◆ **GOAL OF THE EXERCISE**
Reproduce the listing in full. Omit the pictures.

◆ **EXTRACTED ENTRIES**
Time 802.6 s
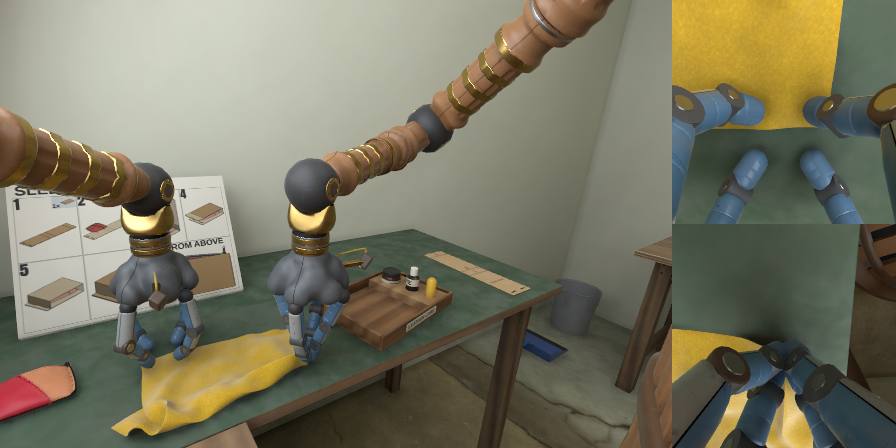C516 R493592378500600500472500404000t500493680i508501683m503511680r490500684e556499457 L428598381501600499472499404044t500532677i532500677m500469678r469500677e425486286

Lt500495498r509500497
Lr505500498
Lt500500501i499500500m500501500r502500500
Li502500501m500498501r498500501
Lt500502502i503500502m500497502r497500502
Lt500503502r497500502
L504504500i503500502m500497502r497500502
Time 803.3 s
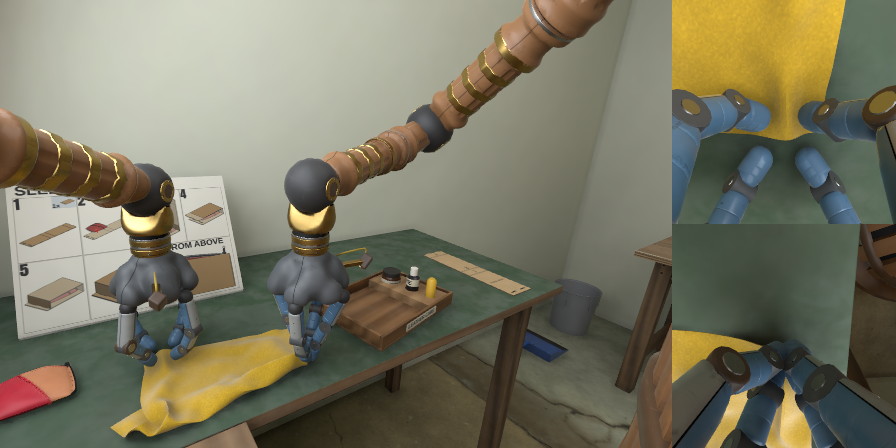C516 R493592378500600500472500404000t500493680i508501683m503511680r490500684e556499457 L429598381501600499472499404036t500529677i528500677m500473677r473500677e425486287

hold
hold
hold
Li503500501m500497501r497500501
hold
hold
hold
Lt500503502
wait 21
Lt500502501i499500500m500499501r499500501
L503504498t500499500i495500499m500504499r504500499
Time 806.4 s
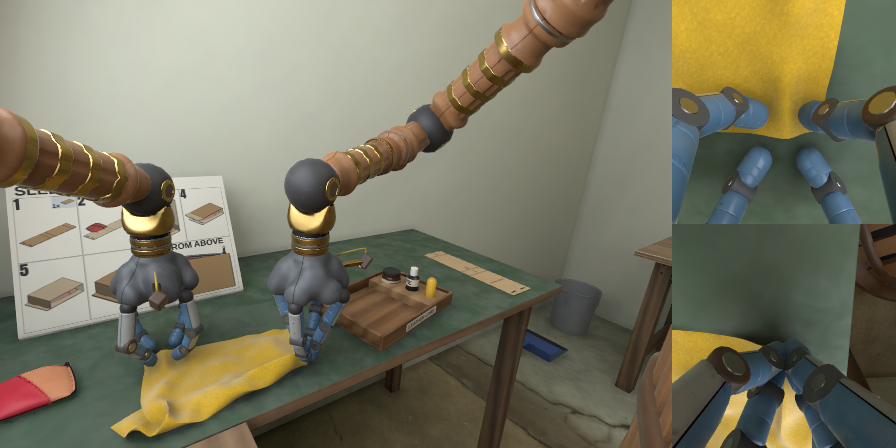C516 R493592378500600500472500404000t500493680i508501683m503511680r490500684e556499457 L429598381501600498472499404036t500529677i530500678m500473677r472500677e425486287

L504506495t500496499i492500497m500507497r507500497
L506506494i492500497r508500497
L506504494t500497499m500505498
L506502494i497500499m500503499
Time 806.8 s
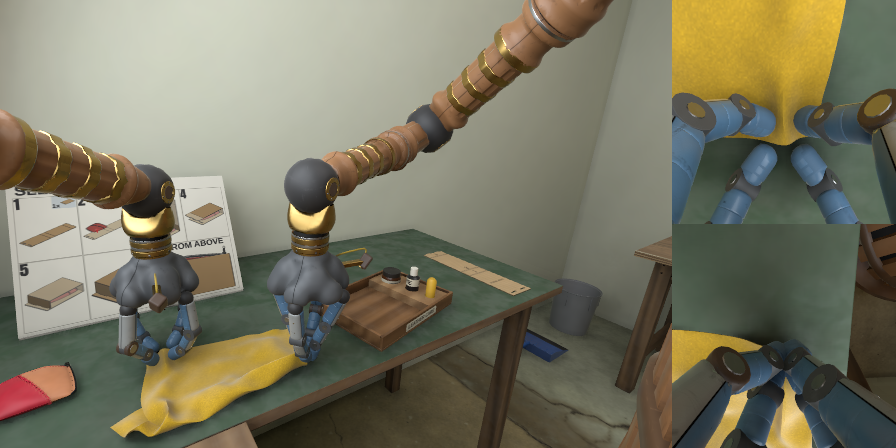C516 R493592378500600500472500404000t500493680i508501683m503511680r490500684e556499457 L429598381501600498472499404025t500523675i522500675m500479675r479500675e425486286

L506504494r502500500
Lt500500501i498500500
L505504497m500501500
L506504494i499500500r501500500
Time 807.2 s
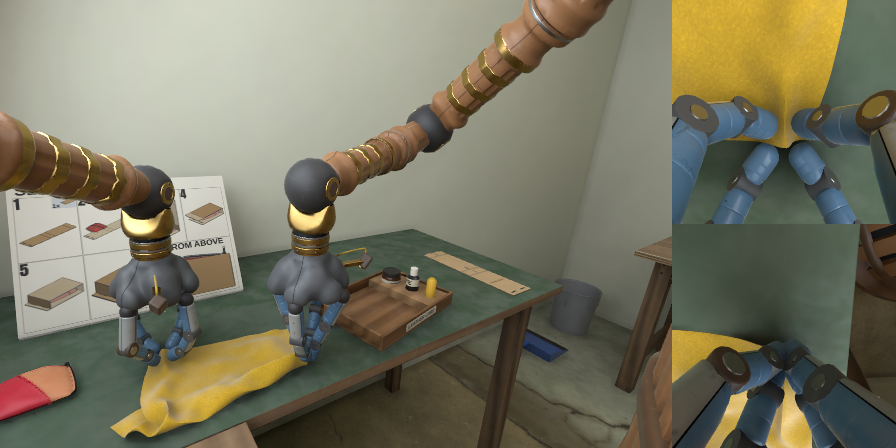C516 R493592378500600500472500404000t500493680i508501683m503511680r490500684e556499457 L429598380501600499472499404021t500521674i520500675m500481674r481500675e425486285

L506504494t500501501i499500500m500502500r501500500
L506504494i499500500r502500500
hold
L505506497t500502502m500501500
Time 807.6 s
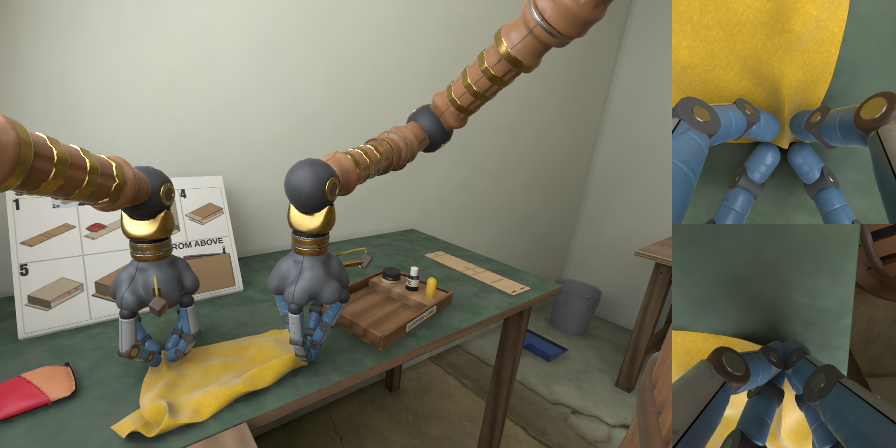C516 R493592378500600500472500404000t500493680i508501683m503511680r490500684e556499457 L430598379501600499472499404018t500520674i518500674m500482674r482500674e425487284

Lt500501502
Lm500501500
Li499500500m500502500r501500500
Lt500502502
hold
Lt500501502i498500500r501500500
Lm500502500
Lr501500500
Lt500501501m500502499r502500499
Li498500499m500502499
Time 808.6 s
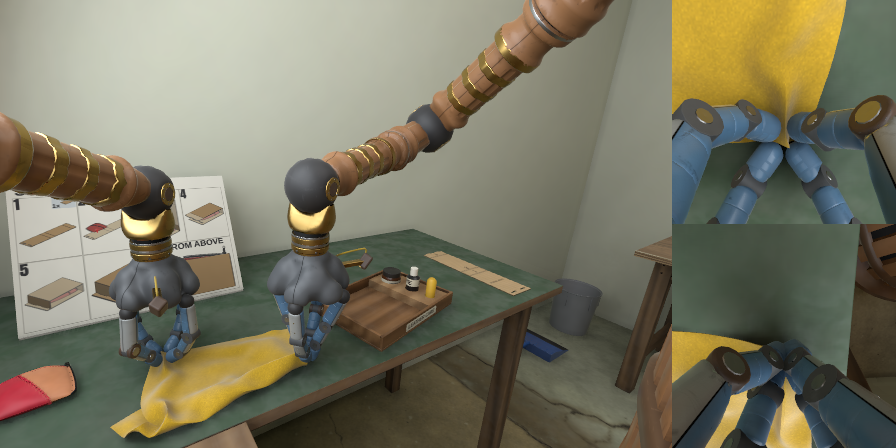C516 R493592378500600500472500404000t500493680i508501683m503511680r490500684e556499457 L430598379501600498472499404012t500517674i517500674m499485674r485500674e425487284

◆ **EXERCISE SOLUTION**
Time 802.6 s
C516 R493592378500600500472500404000t500493680i508501683m503511680r490500684e556499457 L428598381501600499472499404044t500532677i532500677m500469678r469500677e425486286

Lt500495498r509500497
Lr505500498
Lt500500501i499500500m500501500r502500500
Li502500501m500498501r498500501
Lt500502502i503500502m500497502r497500502
Lt500503502r497500502
L504504500i503500502m500497502r497500502
Time 803.3 s
C516 R493592378500600500472500404000t500493680i508501683m503511680r490500684e556499457 L429598381501600499472499404036t500529677i528500677m500473677r473500677e425486287

hold
hold
hold
Li503500501m500497501r497500501
hold
hold
hold
Lt500503502
wait 21
Lt500502501i499500500m500499501r499500501
L503504498t500499500i495500499m500504499r504500499
Time 806.4 s
C516 R493592378500600500472500404000t500493680i508501683m503511680r490500684e556499457 L429598381501600498472499404036t500529677i530500678m500473677r472500677e425486287

L504506495t500496499i492500497m500507497r507500497
L506506494i492500497r508500497
L506504494t500497499m500505498
L506502494i497500499m500503499
Time 806.8 s
C516 R493592378500600500472500404000t500493680i508501683m503511680r490500684e556499457 L429598381501600498472499404025t500523675i522500675m500479675r479500675e425486286

L506504494r502500500
Lt500500501i498500500
L505504497m500501500
L506504494i499500500r501500500
Time 807.2 s
C516 R493592378500600500472500404000t500493680i508501683m503511680r490500684e556499457 L429598380501600499472499404021t500521674i520500675m500481674r481500675e425486285

L506504494t500501501i499500500m500502500r501500500
L506504494i499500500r502500500
hold
L505506497t500502502m500501500
Time 807.6 s
C516 R493592378500600500472500404000t500493680i508501683m503511680r490500684e556499457 L430598379501600499472499404018t500520674i518500674m500482674r482500674e425487284

Lt500501502
Lm500501500
Li499500500m500502500r501500500
Lt500502502
hold
Lt500501502i498500500r501500500
Lm500502500
Lr501500500
Lt500501501m500502499r502500499
Li498500499m500502499
Time 808.6 s
C516 R493592378500600500472500404000t500493680i508501683m503511680r490500684e556499457 L430598379501600498472499404012t500517674i517500674m499485674r485500674e425487284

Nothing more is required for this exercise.